Dreams limited

16 07 2015

The adage “Always aim for the moon, even if you miss, you’ll land among the stars.” makes perfect sense to me now. But there was a time when it was as incomprehensible to me as Greek and Latin. 😛 All my childhood and early youth I struggled to fathom the deeper meaning of it without avail. Its import and impact was completely lost on me. I genuinely failed to understand how aiming high or dreaming big is possible. I now reflect on that perception of mine with more than a little sadness. Lacking the self-esteem to even wish big things for oneself is perhaps one of the most devastating disabilities one can have.
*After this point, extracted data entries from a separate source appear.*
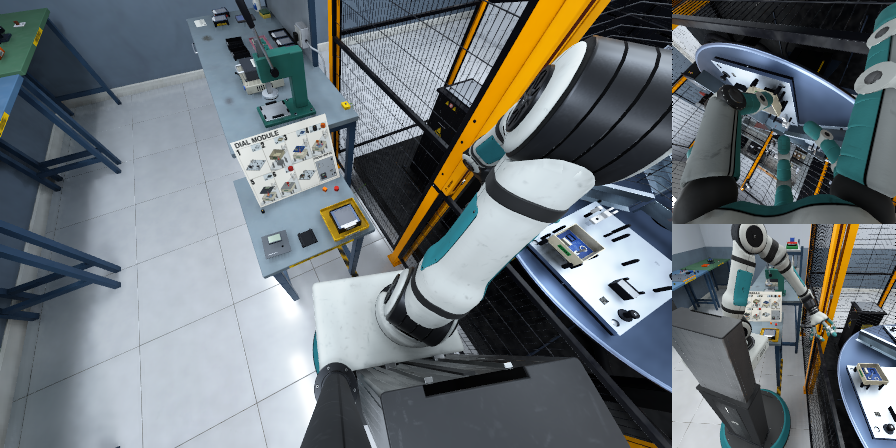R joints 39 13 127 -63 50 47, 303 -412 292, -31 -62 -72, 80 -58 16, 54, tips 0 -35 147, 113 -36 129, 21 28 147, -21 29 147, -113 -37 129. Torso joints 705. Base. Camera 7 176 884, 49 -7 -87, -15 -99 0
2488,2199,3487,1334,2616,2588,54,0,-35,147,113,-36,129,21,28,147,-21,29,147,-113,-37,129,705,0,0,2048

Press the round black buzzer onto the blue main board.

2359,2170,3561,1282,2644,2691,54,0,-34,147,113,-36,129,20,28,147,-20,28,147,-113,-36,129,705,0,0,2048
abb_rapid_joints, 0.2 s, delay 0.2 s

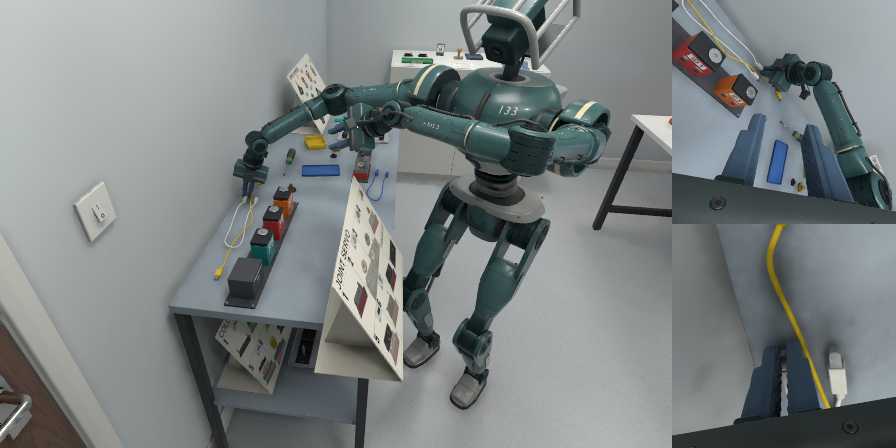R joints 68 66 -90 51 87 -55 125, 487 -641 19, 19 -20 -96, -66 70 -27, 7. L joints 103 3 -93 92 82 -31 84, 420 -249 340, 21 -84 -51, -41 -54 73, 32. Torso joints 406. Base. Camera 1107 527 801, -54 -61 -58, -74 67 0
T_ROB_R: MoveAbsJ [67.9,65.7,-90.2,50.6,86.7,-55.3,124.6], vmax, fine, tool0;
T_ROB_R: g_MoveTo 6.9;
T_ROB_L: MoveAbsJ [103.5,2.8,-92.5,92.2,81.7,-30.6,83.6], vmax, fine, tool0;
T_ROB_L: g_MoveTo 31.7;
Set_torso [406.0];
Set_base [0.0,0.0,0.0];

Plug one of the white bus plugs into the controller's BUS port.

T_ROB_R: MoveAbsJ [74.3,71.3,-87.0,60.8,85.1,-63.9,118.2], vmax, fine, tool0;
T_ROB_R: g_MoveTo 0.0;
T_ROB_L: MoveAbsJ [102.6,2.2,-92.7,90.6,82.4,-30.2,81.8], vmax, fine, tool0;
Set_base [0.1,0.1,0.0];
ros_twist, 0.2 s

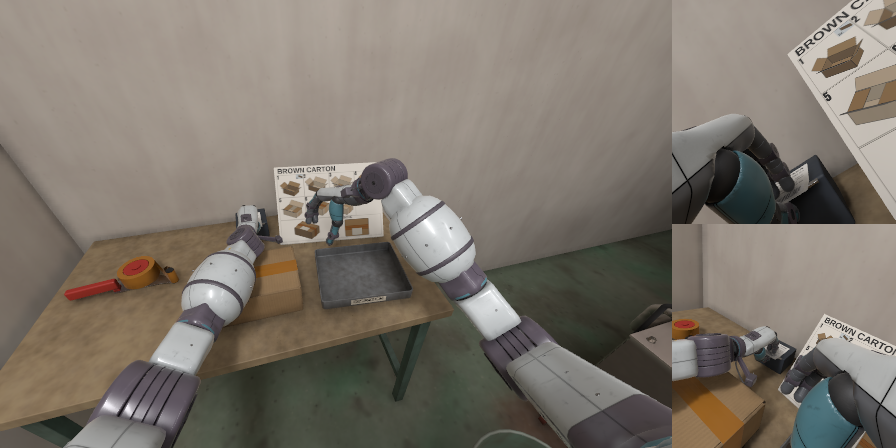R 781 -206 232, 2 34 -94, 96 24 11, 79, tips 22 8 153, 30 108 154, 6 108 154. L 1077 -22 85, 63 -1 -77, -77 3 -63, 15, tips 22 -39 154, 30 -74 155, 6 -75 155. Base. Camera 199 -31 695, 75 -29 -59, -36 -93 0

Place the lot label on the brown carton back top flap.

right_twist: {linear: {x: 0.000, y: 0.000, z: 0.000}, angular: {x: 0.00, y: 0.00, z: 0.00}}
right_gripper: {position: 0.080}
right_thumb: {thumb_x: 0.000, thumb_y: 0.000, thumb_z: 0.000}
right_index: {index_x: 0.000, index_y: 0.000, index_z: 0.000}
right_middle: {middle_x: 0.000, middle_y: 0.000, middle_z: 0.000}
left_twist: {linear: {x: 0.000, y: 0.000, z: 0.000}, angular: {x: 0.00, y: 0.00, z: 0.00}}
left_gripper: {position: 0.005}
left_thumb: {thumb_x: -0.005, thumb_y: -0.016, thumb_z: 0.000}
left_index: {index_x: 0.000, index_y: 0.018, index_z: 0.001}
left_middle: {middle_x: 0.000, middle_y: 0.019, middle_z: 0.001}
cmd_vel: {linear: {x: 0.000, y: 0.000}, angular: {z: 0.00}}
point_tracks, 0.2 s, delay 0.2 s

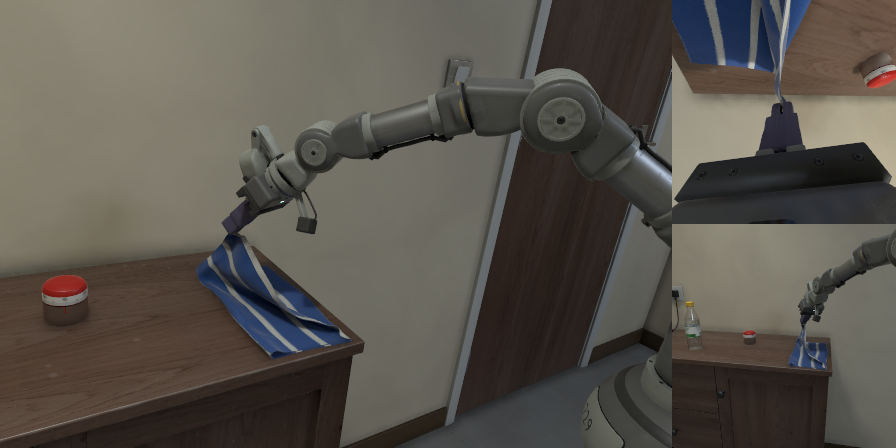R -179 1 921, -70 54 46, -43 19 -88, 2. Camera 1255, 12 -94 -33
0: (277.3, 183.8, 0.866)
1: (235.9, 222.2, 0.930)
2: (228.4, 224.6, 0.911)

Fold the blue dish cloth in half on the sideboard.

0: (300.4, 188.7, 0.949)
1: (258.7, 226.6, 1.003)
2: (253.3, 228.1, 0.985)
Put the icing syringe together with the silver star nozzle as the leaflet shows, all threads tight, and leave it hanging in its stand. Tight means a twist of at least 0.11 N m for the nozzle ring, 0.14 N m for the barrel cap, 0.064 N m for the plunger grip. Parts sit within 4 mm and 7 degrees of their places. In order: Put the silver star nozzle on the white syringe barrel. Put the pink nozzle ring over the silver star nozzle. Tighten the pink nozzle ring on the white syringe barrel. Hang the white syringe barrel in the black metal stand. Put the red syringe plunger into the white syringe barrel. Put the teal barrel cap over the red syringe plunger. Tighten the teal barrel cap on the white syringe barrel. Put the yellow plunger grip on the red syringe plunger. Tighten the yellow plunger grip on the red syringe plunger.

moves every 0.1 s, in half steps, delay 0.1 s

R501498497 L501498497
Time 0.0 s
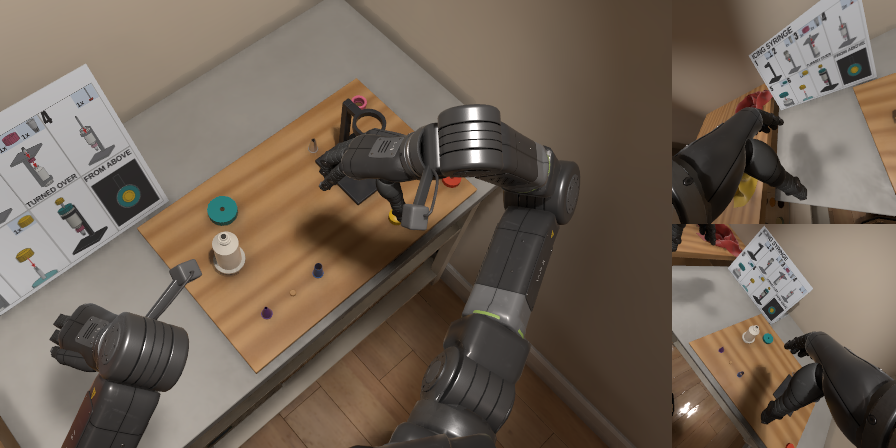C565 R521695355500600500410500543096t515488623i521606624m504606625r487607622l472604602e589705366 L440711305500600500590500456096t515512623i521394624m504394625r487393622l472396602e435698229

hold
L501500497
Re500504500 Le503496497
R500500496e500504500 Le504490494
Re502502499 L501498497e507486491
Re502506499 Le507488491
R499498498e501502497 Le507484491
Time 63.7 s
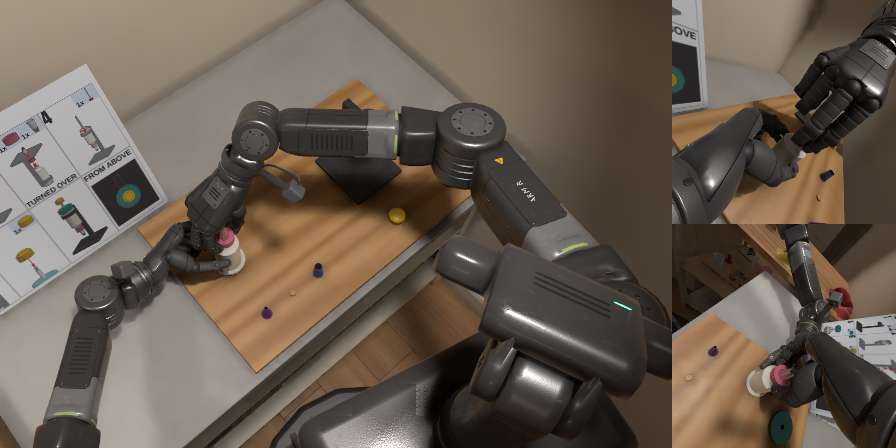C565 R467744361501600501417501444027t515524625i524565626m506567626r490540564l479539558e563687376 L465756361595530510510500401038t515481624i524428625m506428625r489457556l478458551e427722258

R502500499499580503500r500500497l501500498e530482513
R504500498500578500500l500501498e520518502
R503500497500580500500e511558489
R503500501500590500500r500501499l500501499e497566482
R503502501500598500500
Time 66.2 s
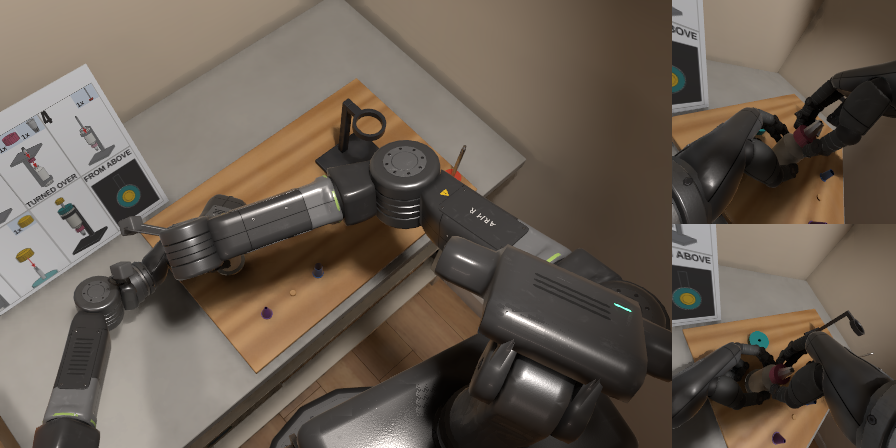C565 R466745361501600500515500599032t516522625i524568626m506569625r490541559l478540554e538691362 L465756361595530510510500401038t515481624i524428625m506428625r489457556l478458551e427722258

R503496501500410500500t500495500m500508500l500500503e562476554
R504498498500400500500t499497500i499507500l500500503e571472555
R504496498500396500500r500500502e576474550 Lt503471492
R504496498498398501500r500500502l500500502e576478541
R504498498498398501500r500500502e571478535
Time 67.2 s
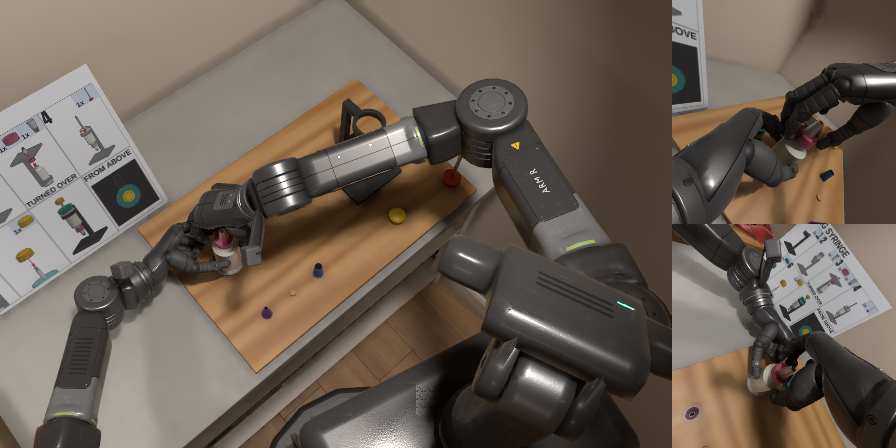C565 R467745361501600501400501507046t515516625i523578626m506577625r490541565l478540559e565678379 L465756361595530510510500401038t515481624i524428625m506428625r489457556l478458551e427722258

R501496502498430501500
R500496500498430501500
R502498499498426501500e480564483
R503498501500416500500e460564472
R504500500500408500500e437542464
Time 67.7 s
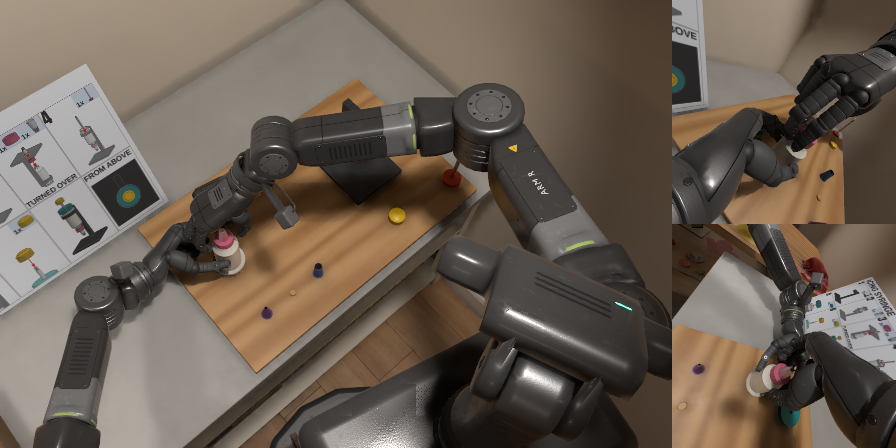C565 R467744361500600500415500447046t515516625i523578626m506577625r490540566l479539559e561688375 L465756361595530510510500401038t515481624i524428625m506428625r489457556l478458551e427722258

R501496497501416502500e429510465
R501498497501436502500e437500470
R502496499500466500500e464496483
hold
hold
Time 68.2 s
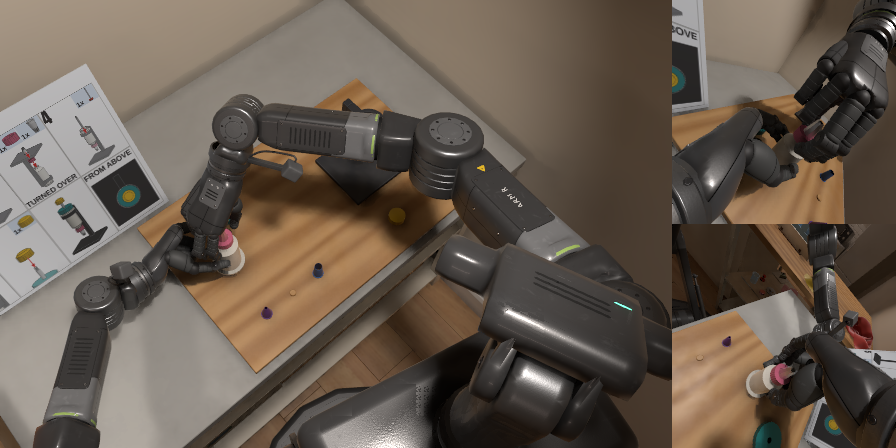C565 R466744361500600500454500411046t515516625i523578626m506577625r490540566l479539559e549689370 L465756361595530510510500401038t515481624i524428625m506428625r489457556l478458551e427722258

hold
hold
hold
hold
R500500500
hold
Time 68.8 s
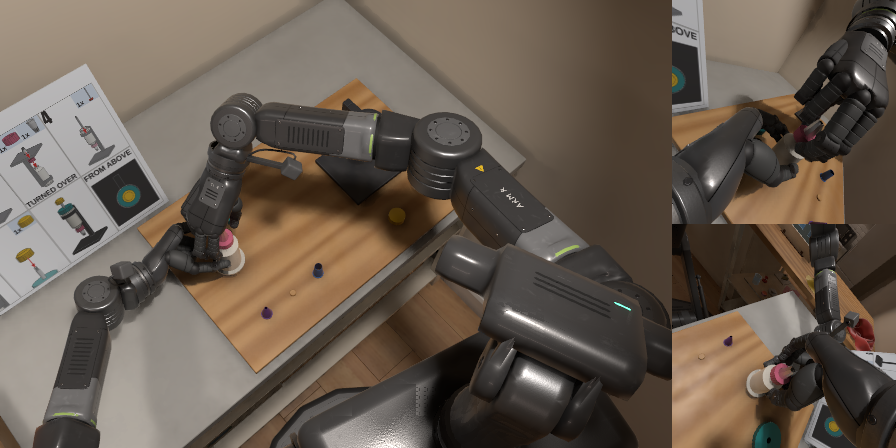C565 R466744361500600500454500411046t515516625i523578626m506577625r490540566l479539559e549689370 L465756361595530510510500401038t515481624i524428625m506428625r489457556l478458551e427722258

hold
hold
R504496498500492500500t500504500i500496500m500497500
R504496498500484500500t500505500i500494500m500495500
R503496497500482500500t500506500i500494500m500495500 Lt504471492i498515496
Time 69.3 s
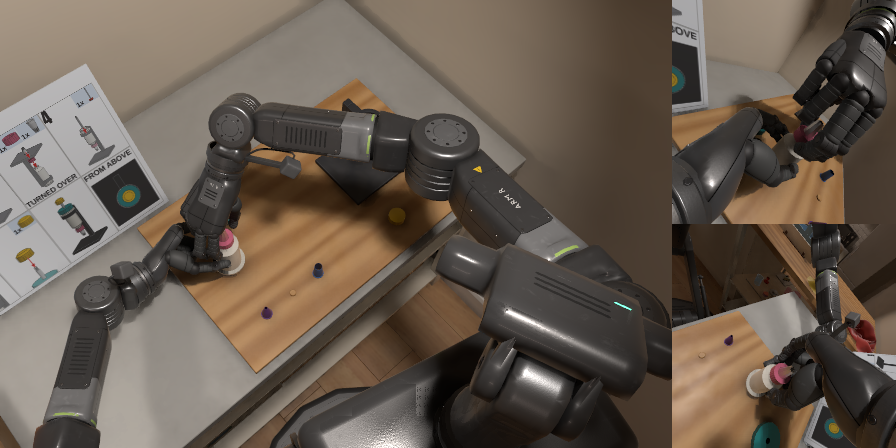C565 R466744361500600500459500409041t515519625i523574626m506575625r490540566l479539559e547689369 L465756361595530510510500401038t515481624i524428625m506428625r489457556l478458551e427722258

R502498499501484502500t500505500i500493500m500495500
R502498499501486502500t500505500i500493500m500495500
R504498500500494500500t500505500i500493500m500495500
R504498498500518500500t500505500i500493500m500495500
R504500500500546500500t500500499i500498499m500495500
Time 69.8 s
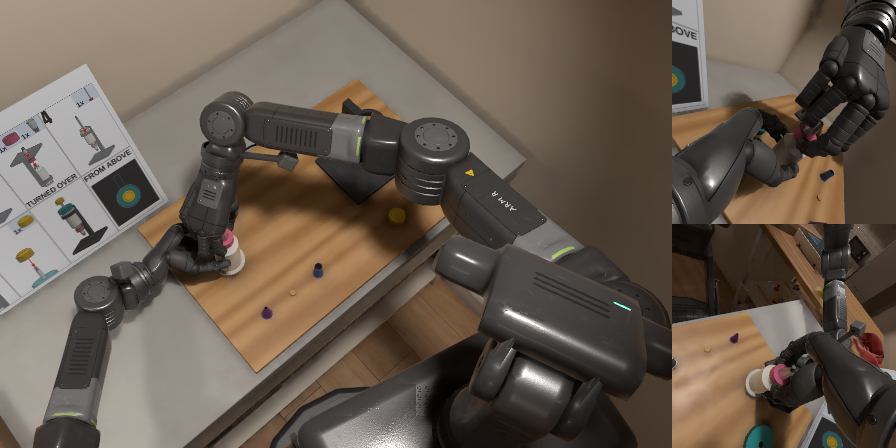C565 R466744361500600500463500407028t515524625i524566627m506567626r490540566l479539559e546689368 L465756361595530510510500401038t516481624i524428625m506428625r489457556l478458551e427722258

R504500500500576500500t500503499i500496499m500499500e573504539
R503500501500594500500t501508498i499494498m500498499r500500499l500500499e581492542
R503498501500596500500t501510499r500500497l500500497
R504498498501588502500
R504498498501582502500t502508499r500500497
As the great scientist and thought leader Abdul Kalam has aptly said,

“Dream, Dream Dream

Dreams transform into thoughts

And thoughts result in action.”

Dreams make things possible. Without a dream, there is no vision, no concrete ambition or goal worthy enough and life may seem so meaningless. I believe that everyone has the “potential” within oneself to be anything he or she wants to be. The key is to realize/know/dream what one wants to be, and with passion. And only then the focused effort will take you places. To quote Kalam again, “You have to dream before your dreams can come true”. 🙂 I’m now inclined to believe that being unable to dream limits one’s progress and chances of success, despite one’s abilities.

When I really think about it, even my parents had no big dreams for my brother or myself. They had modest wishes for their children, as if wishing for more is somehow inappropriate. I think the general sentiment is to be blend with the herd.  It’s enough if we can achieve “this”, only because that’s what everyone around deems as ‘acceptable’ and ‘success’. Nothing more, because there is no need for it.  Sure, you need to be ahead of the race, for survival sake. But you have no choice in which race you can participate in. Most likely, the race is already chosen for you.

I don’t mean to generalize, but the general lack of self-esteem, in the name of practicing humility and displaying modesty, is not an uncommon phenomenon among the Indian middle-class.  Naturally, it follows that “dreaming big” doesn’t dwell too well with them. It usually is an exception, rather than the norm. I attribute this narrow view of life to the characteristic middle-class mentality, in which the prevailing attitude is ‘life is a struggle’ and the whole purpose of life is to chug through the maze of life, just surviving. Surviving life, with all its struggles and myriad problems, is the whole point.  Managing problems is the way of life, not trying to mitigate or raise over them. My intention is not to undermine the significance of “survival”, which of course is important,  but rather to point out the overbearing nature of this attitude, which often overshadows people’s ability to dream and thereby make it big.

On a side note, I think the Indian middle-class has a similar narrow perspective about happiness too. It may seem absurd to think that there might exist something called “too much happiness”, but I guess “a completely happy person” makes people around uncomfortable and even perceived as abnormal. :P. Expressing joy too much is almost frowned upon. In this humorous and satirical post,  the blogger wonders why elders police laughter and bemoans the “partiality against laughter”.   😛

On the other hand, I’m a little skeptical about America’s cornerstone belief in the limitlessness of what an individual can achieve or be, too. It puts humongous amount of stress on people to achieve and succeed, leading to detrimental effects like depression, addiction to speed etc. Like everything in life, finding the right balance is the key. Aim to reach for the stars, but have your feet firmly on the ground.